Urgent legal reforms
If the state is sincere in its condolences and desire to prevent future recurrence, these are the legal steps that can and should be taken without delay:
1. Codify state tort liability: A modern state liability and tort statute should be enacted without delay to allow victims of state negligence to take civil action against it.
2. Ban low altitude military flights over cities: Legal regulations should be put in place immediately to prohibit all military training exercises in residential and urban areas.
3. Modernize the Armed Forces Act: Bangladesh Armed Forces Act, 1953 should be amended to include all of the following -- civilian redress, public reporting and declaration of culpability, and independent oversight and commission of inquiries.
4. Mandate public inquiries: Independent inquiries should be automatically triggered when training exercises or operations by the armed forces result in death and injury to civilians.

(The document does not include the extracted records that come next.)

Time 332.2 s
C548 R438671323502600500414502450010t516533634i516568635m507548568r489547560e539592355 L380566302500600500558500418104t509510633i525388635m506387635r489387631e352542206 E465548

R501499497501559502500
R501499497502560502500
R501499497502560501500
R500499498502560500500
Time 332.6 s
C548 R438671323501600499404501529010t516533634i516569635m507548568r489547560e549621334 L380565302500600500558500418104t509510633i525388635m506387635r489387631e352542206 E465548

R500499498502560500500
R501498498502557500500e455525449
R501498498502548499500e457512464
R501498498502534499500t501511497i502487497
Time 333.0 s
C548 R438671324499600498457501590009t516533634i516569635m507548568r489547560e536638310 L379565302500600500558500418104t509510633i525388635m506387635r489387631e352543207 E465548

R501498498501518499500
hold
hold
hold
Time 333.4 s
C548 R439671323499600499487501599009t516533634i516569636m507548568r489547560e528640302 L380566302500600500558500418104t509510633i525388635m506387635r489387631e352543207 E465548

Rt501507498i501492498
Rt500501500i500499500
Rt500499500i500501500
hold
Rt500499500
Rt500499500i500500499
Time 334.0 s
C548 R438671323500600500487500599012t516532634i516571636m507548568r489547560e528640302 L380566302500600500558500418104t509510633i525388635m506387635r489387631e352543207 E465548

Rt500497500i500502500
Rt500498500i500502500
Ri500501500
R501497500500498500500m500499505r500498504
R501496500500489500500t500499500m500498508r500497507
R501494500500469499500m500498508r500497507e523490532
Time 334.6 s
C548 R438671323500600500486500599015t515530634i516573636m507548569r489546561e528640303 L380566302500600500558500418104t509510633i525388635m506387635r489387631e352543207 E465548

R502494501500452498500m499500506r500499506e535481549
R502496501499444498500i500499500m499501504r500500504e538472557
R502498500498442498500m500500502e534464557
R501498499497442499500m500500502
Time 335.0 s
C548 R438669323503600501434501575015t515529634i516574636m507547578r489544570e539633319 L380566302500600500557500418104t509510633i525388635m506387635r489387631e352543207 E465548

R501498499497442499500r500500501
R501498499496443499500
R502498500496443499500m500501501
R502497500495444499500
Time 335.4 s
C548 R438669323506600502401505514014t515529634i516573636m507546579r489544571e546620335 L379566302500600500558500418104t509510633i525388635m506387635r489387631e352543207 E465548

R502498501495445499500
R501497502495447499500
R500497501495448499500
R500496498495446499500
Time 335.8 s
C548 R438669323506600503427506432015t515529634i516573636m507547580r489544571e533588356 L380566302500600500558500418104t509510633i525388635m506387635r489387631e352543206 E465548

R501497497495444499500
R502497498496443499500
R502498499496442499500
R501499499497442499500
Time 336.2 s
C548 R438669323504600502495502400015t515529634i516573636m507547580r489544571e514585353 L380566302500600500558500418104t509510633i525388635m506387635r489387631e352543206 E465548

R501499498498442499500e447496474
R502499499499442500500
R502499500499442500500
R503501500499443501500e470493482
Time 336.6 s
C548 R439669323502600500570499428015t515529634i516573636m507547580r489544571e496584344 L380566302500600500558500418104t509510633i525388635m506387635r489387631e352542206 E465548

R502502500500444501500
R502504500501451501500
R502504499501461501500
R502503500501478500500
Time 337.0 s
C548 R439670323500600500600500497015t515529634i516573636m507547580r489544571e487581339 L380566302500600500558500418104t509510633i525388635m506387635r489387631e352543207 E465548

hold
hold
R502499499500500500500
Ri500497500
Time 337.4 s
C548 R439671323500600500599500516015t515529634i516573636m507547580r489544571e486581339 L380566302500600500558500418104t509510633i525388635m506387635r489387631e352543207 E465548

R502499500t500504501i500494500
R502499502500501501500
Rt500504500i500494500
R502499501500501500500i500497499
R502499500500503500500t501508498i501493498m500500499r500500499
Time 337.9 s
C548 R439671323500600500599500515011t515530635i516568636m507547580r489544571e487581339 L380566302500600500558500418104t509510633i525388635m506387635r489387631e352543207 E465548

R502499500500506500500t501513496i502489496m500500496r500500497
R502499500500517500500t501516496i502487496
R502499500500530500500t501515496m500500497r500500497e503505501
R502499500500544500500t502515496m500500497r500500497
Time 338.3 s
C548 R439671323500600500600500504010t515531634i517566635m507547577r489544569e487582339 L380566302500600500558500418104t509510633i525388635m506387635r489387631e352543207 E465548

5. Set up compensation tribunals: A fast-track compensation mechanism, in the form of a special tribunal, should be established to deliver justice and compensation to victims efficiently.
None of these demands are radical, extreme or unreasonable. It is the basic and minimum expectation of the rule of law from a state that places value on human life. There is no justice that will bring back the lives of the children of Milestone School. But the law can, at least, make sure that their deaths were not in vain.
Aqib Tahmid is a Lecturer in Law(On study leave) at Port City International University, Bangladesh. He is currently pursuing llm in international law at the University of Hull, UK.